Championing Jack Kevorkian and his own unique mission isn’t why he made my list — not that his campaign to recast the role of life’s great equalizer isn’t important. But I don’t pace in the night over the issue, and there’s no doubt the man was his own distinct brand of crazy.
It’s the type of questions his life provoked and the perspective that comes with them that I’d want to absorb before the world went dark. What’s it like to be vilified by some and beatified by others? What revelations come from teetering along a course our moral compasses can’t plot? There’s a reason why this is the topic of some of the world’s most famous and engaging fiction.

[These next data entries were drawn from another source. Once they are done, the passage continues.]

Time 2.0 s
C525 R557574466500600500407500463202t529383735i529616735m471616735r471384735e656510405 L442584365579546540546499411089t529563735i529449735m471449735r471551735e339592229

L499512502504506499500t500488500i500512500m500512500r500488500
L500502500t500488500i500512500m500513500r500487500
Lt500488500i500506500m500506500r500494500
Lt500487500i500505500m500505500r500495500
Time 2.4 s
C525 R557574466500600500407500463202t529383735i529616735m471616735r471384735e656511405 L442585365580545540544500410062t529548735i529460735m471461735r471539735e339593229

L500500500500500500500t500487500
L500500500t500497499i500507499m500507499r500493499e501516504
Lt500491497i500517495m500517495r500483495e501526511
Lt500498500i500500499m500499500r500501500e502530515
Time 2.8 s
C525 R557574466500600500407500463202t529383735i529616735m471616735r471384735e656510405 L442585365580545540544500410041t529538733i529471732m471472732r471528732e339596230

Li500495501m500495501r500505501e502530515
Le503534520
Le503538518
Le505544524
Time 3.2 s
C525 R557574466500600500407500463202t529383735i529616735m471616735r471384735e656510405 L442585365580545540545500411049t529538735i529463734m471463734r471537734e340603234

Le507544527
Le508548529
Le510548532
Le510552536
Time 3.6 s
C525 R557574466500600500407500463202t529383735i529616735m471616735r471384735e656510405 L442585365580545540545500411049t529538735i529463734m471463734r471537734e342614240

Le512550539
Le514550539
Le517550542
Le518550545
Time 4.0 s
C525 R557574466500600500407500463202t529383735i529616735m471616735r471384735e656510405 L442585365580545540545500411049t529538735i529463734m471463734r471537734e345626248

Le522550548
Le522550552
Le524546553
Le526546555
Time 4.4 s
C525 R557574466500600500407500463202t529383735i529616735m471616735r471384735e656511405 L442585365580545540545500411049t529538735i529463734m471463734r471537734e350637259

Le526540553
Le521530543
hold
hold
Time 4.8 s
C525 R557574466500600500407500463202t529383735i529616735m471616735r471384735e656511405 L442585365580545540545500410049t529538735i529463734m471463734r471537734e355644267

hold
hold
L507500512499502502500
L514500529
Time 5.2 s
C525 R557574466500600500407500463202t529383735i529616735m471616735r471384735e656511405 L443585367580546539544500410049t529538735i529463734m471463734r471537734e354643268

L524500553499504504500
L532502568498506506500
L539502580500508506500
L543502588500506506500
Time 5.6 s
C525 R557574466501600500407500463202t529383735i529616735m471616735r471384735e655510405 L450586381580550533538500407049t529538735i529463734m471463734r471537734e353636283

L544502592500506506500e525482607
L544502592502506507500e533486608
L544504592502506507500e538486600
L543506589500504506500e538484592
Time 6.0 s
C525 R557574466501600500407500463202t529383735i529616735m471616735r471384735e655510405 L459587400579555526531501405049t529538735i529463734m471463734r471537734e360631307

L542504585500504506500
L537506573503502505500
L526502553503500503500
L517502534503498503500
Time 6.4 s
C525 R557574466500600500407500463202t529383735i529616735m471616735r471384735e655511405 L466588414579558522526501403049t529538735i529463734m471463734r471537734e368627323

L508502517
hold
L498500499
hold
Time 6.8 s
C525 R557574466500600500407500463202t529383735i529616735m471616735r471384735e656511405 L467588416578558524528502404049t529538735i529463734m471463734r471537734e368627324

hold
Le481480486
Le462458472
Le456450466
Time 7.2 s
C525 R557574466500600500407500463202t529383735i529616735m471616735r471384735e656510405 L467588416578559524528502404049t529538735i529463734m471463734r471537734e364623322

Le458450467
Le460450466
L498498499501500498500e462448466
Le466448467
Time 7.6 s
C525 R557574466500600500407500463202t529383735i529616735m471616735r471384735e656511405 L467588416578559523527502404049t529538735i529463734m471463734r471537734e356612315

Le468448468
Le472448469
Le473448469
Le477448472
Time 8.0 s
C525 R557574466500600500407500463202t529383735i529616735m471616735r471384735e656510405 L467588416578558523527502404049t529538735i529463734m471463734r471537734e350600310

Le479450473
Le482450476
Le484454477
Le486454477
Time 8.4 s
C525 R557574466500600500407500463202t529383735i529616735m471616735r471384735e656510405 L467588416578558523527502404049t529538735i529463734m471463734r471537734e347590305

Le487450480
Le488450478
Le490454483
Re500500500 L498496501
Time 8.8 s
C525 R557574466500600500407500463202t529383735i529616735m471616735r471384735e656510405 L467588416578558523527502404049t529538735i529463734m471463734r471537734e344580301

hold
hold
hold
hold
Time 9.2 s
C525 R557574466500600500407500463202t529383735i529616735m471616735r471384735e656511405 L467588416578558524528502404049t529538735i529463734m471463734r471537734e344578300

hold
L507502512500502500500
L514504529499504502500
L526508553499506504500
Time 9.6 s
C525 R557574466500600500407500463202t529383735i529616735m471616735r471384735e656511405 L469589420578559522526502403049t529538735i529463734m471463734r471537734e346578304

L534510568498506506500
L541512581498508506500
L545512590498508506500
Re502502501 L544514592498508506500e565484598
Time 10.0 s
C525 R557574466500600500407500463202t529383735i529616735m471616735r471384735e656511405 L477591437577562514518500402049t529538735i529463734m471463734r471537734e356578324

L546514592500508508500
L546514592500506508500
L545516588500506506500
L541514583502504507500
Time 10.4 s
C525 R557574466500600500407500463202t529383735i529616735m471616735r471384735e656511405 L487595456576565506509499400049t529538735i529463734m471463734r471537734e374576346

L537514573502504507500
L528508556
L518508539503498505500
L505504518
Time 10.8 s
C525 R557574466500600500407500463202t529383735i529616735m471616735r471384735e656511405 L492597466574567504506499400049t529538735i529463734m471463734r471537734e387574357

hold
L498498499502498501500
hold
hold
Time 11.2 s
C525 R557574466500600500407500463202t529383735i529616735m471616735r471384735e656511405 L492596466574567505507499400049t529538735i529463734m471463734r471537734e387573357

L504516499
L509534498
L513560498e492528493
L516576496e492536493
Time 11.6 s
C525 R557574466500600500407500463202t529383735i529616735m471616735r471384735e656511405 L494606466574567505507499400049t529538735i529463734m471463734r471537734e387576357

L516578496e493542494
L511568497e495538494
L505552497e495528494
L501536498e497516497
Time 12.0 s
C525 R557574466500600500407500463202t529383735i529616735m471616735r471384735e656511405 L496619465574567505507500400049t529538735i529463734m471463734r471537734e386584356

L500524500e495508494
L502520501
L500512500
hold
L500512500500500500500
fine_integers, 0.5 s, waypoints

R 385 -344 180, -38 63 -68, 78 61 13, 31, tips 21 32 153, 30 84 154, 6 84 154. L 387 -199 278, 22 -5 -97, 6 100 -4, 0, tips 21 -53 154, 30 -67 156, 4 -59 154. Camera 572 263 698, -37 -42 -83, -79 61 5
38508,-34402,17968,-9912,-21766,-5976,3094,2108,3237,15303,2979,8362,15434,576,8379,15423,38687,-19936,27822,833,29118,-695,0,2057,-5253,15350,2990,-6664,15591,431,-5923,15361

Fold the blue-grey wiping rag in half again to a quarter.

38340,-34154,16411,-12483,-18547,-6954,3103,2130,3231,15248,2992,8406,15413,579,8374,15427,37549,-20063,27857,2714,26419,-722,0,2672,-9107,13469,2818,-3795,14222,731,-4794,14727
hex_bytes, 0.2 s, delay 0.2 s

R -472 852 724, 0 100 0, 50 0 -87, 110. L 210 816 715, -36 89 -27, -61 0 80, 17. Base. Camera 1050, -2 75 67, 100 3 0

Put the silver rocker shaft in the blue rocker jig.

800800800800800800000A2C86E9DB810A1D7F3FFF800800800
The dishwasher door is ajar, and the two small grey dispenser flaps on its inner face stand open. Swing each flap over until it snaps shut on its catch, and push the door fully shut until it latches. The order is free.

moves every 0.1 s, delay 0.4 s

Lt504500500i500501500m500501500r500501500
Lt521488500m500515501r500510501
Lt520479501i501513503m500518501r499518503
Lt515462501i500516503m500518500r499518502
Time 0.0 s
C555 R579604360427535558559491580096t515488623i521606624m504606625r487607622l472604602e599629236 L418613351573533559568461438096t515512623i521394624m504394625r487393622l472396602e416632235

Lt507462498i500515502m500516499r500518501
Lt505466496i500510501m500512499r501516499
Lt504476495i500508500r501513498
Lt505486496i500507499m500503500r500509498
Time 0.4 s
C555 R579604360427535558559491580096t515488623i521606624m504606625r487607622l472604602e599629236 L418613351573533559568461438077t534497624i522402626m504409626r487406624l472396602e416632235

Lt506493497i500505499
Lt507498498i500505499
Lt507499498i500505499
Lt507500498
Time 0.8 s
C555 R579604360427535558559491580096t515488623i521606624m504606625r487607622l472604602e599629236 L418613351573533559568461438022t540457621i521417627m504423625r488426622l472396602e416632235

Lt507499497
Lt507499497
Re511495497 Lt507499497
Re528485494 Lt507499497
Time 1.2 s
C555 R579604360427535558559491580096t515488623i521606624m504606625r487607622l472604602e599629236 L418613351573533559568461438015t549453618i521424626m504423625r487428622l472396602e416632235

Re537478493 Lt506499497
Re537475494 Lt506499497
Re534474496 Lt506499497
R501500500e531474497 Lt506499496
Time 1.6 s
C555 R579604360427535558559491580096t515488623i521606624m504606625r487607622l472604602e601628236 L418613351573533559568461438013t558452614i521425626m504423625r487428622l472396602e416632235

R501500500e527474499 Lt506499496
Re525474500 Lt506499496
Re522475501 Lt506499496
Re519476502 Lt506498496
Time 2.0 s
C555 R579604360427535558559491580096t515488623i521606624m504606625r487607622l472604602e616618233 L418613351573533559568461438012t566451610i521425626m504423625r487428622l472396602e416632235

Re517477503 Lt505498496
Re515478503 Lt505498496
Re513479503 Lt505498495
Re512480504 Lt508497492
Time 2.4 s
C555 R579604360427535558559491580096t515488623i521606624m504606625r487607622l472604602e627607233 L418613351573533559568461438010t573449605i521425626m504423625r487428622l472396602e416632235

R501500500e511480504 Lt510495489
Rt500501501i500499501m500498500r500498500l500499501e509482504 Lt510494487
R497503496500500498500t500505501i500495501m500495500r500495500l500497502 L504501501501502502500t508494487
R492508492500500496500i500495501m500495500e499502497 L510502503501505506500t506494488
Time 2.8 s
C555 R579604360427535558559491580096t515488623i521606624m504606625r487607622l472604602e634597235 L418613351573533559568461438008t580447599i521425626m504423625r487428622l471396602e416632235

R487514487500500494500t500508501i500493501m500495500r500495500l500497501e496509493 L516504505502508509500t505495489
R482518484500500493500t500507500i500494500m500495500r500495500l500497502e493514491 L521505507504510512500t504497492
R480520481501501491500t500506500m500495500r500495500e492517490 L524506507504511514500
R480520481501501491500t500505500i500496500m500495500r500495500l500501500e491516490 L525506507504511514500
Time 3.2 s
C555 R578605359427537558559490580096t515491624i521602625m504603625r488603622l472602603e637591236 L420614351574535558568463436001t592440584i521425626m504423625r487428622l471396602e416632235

I’d ask Jack to leave his Jazz flute and creepy art at home, but politely remind him to stop at the pharmacy on the way over. Hopefully after a few drinks and maybe a Xanax, he’d speak about what weighed on his conscious and share if the burden was worth it. And once the delivery method for our collective sentence was finally revealed, I’d be glad to know I was with someone that could grant me one final semblance of control if it all became too much. Because when you aren’t actually steering the ship, the pantomime of spinning the helm can still be comforting.
-Ben Bowers
The Friend

Samuel Clemens (Mark Twain) fits the bill pretty darn well. The American humorist, novelist and common-sense genius strikes one hell of a chord with just about anybody in his novels, short stories and essays. His humor has shaped mine, and though I’ll never reach the heights of his witticism, I can darn well try (or just quote him a lot).
He certainly wouldn’t be glum. “I do not fear death. I had been dead for billions and billions of years before I was born, and had not suffered the slightest inconvenience from it”, he once said. Twain also smoked the most noxious cigars he could while writing; and speaking of refraining from alcohol, once quipped, “Total abstinence is so excellent a thing that it cannot be carried to too great an extent. In my passion for it, I even carry it so far as to totally abstain from total abstinence itself”. Sitting in a rocking chair, wreathed in copious smoke with a bourbon glow on my face, next to this friendly uncle of a man? Hell. That’s pretty much worth the apocalypse.
Twain dealt with death both level-headedly and with a stoic passivity that humbles any reader. Writing about his daughter’s sudden death the very day she died, he said, “Would I bring her back to life if I could do it? I would not. If a word would do it, I would beg for strength to withhold the word…. she has been enriched with the most precious of all gifts — that gift which makes all other gifts mean and poor — death.”
I would expect the master story teller to spin yarns that would make the very doomed man giggle; I would also expect him to listen to what paltry tales I could muster. That’s a friend.